Source: U.S. Bureau of Labor Statistics, Ned Davis Research, Piper Sandler, Bloomberg, CME Group, Sonu Varghese, Ph.D., Austin Harrison, CMT
Record U.S. oil output
According to the U.S. Energy Information Administration (EIA), the U.S. produced more crude oil last year than any nation at any time. Ever.
Crude oil production in the United States averaged a staggering 12.9 million barrels per day in 2023 and reached a high in December of 13.3 million bpd – 10% above its December 2022 level.
Together, the United States, Russia, and Saudi Arabia accounted for 40% (32.8 million bpd) of global oil production in 2023.
These 3 countries have produced more oil than any others since 1971, although the top spot has shifted among them over the past 5 decades.
Source: U.S. Energy Information Administration, Sonu Varghese, Ph. D.
Market breadth continues to expand
There was a period earlier this year where breadth in the market was narrowing in terms of the percentage of stocks trading above their 50-day moving averages (DMA).

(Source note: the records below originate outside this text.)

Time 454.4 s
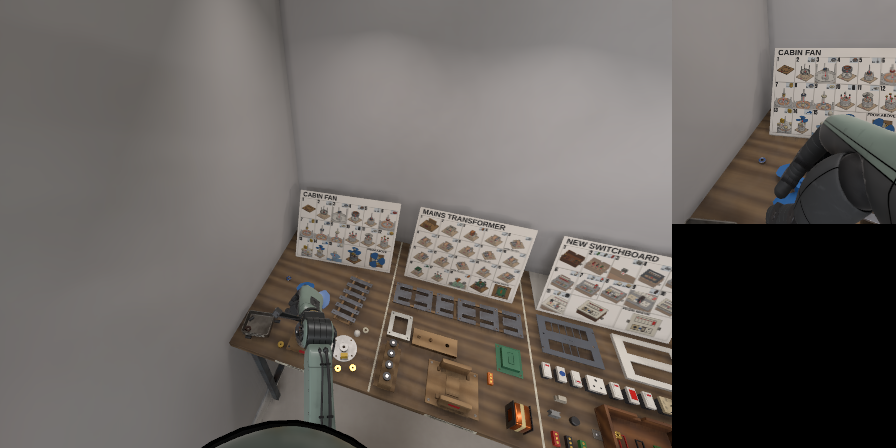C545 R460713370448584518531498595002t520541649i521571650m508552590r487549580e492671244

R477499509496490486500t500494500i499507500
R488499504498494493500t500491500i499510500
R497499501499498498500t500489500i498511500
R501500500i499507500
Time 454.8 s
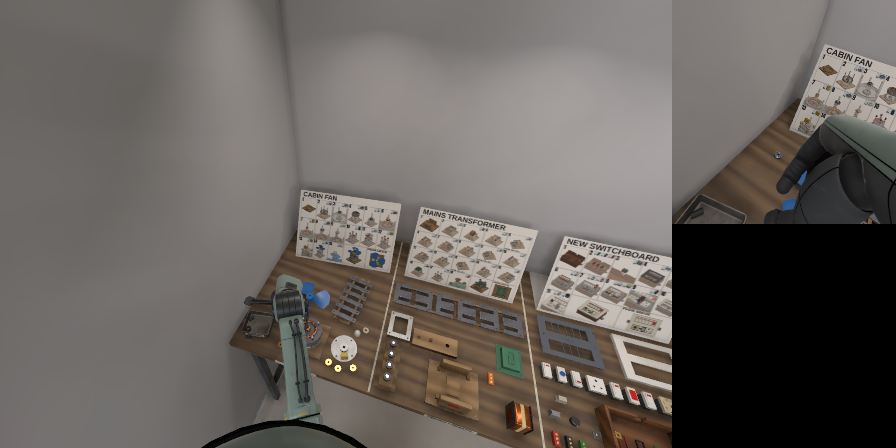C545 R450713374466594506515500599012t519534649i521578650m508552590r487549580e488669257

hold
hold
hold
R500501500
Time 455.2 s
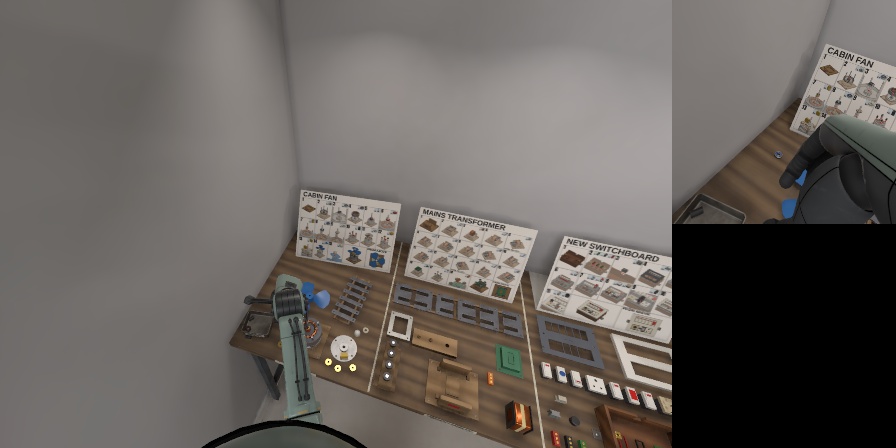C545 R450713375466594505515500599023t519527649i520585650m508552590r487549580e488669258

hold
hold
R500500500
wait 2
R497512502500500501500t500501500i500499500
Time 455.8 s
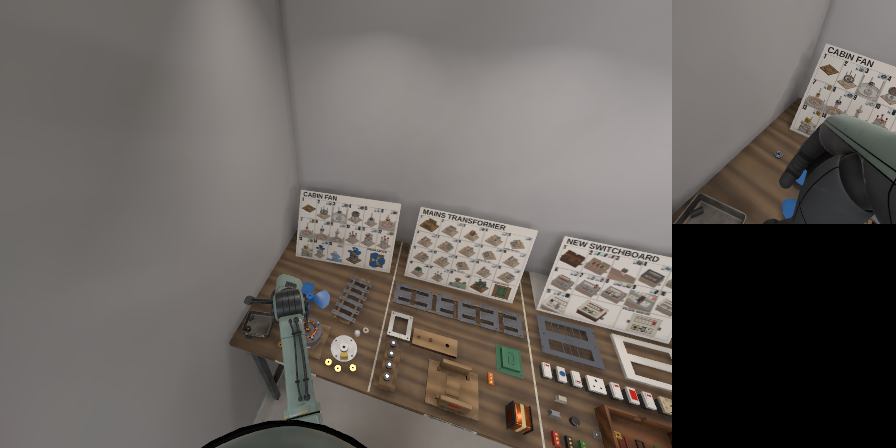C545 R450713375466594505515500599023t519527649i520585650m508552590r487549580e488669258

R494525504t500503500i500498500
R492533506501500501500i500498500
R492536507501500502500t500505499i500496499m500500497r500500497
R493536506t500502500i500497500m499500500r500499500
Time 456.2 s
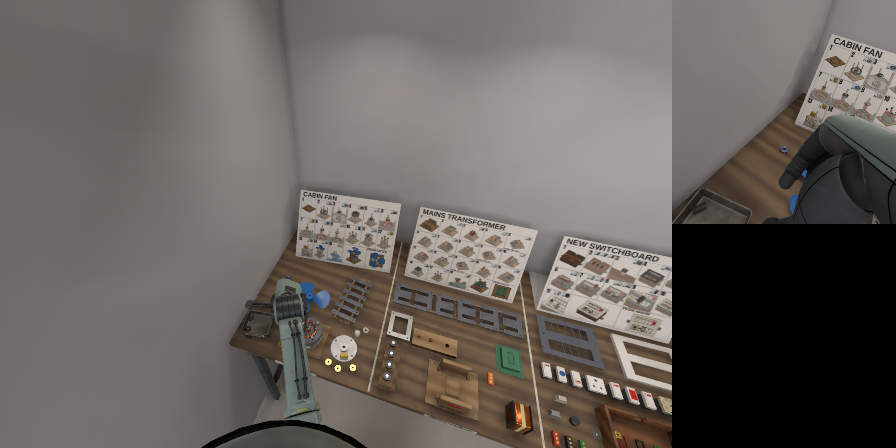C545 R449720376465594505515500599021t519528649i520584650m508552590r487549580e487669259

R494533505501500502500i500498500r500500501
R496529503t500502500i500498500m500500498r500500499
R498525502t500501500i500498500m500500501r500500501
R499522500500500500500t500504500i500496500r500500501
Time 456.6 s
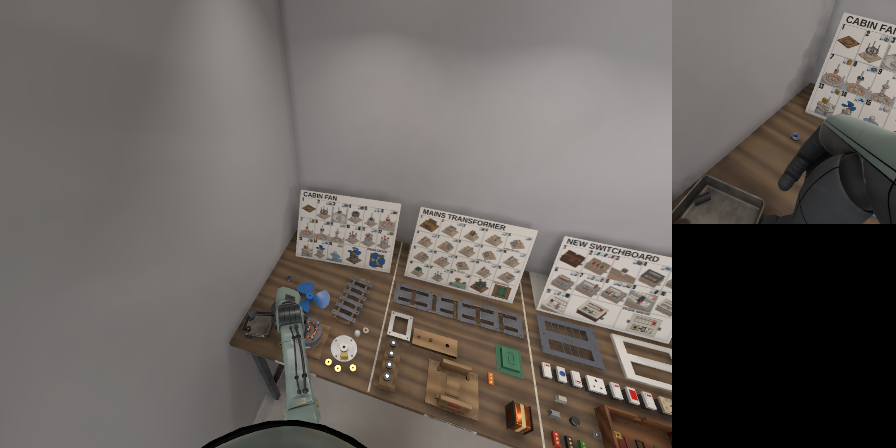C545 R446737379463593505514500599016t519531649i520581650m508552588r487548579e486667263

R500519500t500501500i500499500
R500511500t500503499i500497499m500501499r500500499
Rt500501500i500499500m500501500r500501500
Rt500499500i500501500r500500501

However, as seen in the chart below, the last few weeks have seen a notable upswing.
After bottoming out at less than 52% on February 13th, there’s been a steady increase in the percentage of stocks trading above their 50-DMA with yesterday’s level reaching just under 80% (79.5%). It’s still below the 90%+ levels we saw a few months ago, but 80% is a healthy number.
Source: Bespoke Investment Group
Global shipping disruptions from Red Sea attacks
One of the biggest maritime disruptions in history is happening right now in the Red Sea due to the Iran-backed Houthi rebel attacks on commercial ships. What are the implications of this disruption for global commerce?
Roughly 10% of global oil and 30% of the world’s containers flow through the Red Sea, and it serves as the principal trade route between Europe and Asia. Most shipping is now re-routing around Africa’s Cape of Good Hope, which is adding significant time and cost to journeys and taking a substantial amount of logistics capacity out of play.
Container transits through the Suez Canal are down over 80% YoY.
This has caused seafreight rates to spike, container costs to rise, and shipping times to lengthen.
Source: Goldman Sachs Global Investment Research
Long-term inflation expectations rise
A recent Fed survey showed that consumers increasingly doubt the Federal Reserve can achieve its inflation goals anytime soon.
The outlook for the next 12 months remains unchanged but expectations rose 0.3% to 2.7% at the 3-yr range. Similarly, the 5-yr outlook jumped even more, up 0.4% to 2.9%.
These numbers stand ahead of the Fed's 2% target, which the agency has struggled to achieve – especially over the last 8 months as the "final mile" progress has stalled.
Source: Federal Reserve Bank of New York
That’s all for today.
Blake
Welcome to The Sandbox Daily, a daily curation of relevant research at the intersection of markets, economics, and lifestyle. We are committed to delivering high-quality and timely content to help investors make sense of capital markets.
Blake Millard is the Director of Investments at Sandbox Financial Partners, a Registered Investment Advisor. All opinions expressed here are solely his opinion and do not express or reflect the opinion of Sandbox Financial Partners. This Substack channel is for informational purposes only and should not be construed as investment advice. The information and opinions provided within should not be taken as specific advice on the merits of any investment decision by the reader. Investors should conduct their own due diligence regarding the prospects of any security discussed herein based on such investors’ own review of publicly available information. Clients of Sandbox Financial Partners may maintain positions in the markets, indexes, corporations, and/or securities discussed within The Sandbox Daily. Any projections, market outlooks, or estimates stated here are forward looking statements and are inherently unreliable; they are based upon certain assumptions and should not be construed to be indicative of the actual events that will occur.